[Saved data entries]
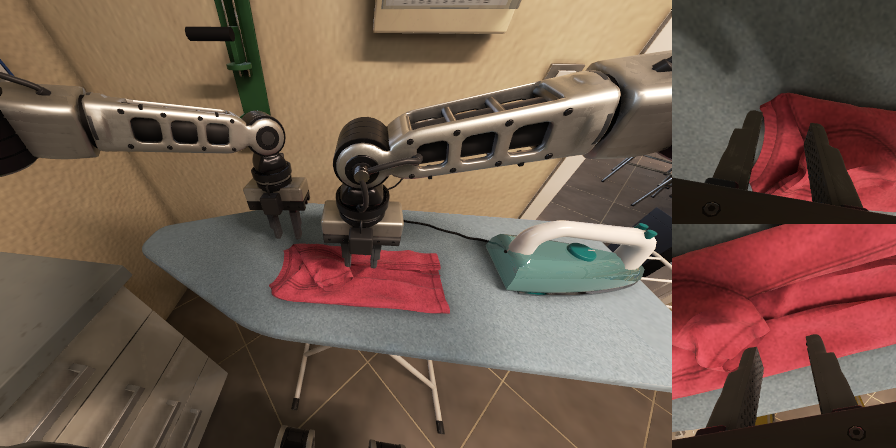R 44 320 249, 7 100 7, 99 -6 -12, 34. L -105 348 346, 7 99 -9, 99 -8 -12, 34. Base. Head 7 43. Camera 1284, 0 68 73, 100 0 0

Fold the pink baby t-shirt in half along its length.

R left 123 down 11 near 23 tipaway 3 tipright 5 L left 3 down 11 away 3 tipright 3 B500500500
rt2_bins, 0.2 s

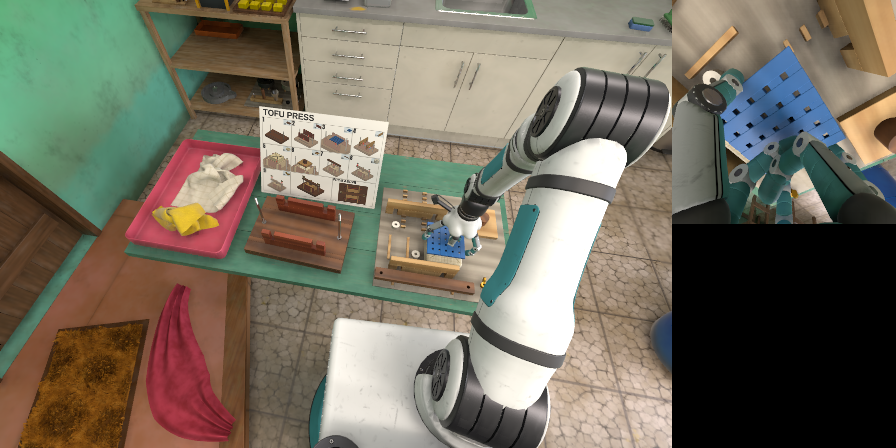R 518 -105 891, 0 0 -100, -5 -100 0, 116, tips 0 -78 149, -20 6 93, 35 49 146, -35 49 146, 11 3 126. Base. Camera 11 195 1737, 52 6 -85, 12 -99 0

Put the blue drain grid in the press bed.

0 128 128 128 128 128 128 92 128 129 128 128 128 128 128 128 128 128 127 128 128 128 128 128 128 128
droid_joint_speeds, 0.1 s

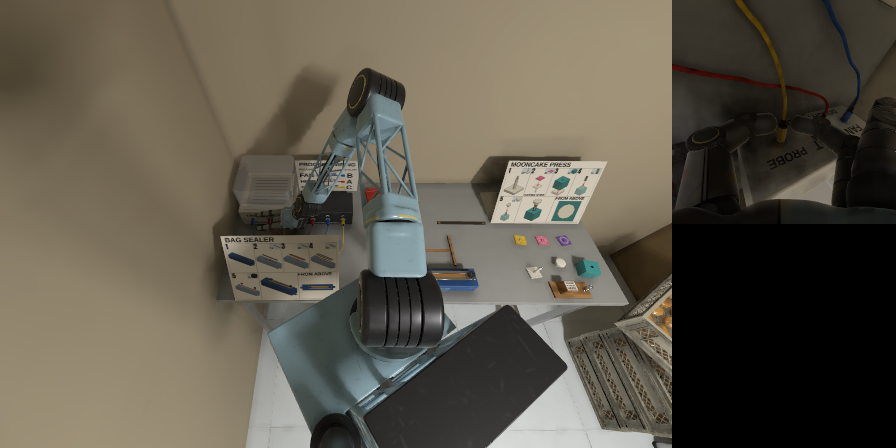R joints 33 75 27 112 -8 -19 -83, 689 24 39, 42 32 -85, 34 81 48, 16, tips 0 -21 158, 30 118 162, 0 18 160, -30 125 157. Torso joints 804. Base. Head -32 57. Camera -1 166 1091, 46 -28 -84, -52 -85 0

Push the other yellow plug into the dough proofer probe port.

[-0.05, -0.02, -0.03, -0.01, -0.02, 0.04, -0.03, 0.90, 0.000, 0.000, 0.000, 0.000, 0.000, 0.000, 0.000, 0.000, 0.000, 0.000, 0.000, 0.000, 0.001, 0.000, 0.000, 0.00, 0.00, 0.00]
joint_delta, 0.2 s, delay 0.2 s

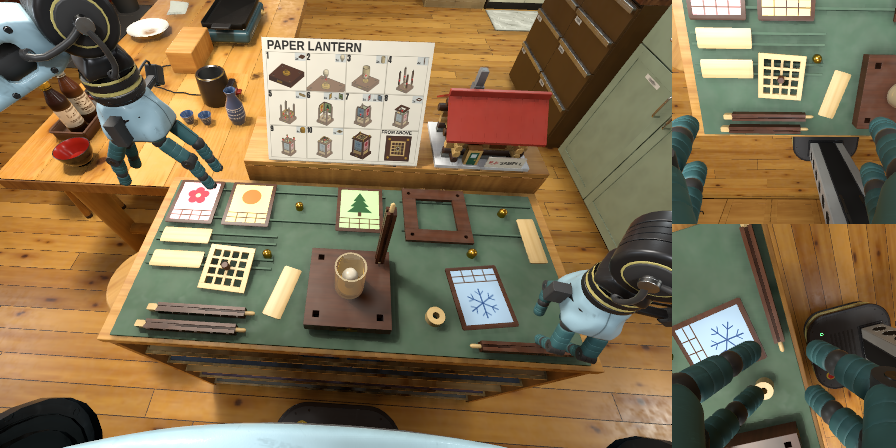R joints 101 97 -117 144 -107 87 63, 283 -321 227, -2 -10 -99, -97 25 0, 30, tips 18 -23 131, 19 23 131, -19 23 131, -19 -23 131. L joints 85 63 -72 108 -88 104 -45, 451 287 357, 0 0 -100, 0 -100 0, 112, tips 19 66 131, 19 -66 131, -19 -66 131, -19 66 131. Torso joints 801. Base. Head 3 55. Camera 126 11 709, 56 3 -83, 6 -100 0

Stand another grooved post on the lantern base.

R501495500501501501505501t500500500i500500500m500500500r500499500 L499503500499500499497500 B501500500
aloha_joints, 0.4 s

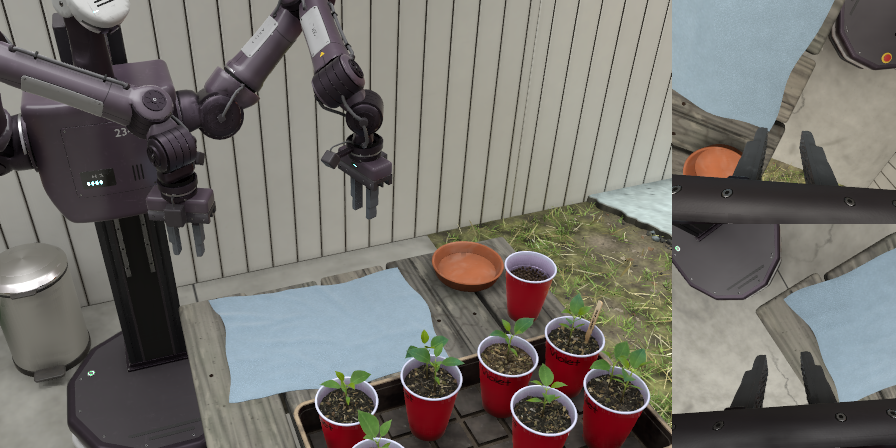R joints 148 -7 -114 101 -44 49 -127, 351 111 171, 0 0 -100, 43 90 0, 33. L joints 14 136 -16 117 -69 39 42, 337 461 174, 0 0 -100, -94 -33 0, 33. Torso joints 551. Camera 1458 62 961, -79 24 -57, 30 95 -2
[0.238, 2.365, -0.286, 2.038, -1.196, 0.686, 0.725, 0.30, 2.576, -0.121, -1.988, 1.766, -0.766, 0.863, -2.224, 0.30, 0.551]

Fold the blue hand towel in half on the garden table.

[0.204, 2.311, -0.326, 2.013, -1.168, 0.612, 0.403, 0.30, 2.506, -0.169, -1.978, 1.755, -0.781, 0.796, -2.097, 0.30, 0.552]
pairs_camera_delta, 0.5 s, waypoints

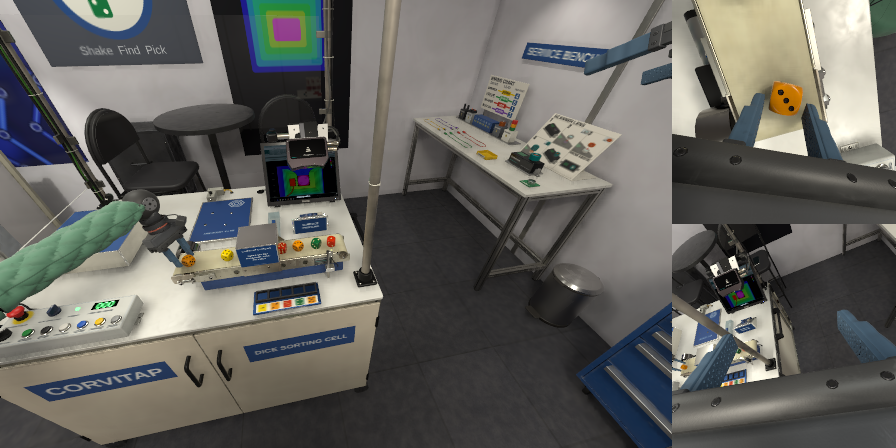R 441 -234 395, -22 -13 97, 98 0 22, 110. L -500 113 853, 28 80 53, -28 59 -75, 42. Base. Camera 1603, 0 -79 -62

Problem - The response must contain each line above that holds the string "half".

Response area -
Fold the pink baby t-shirt in half along its length.
Fold the blue hand towel in half on the garden table.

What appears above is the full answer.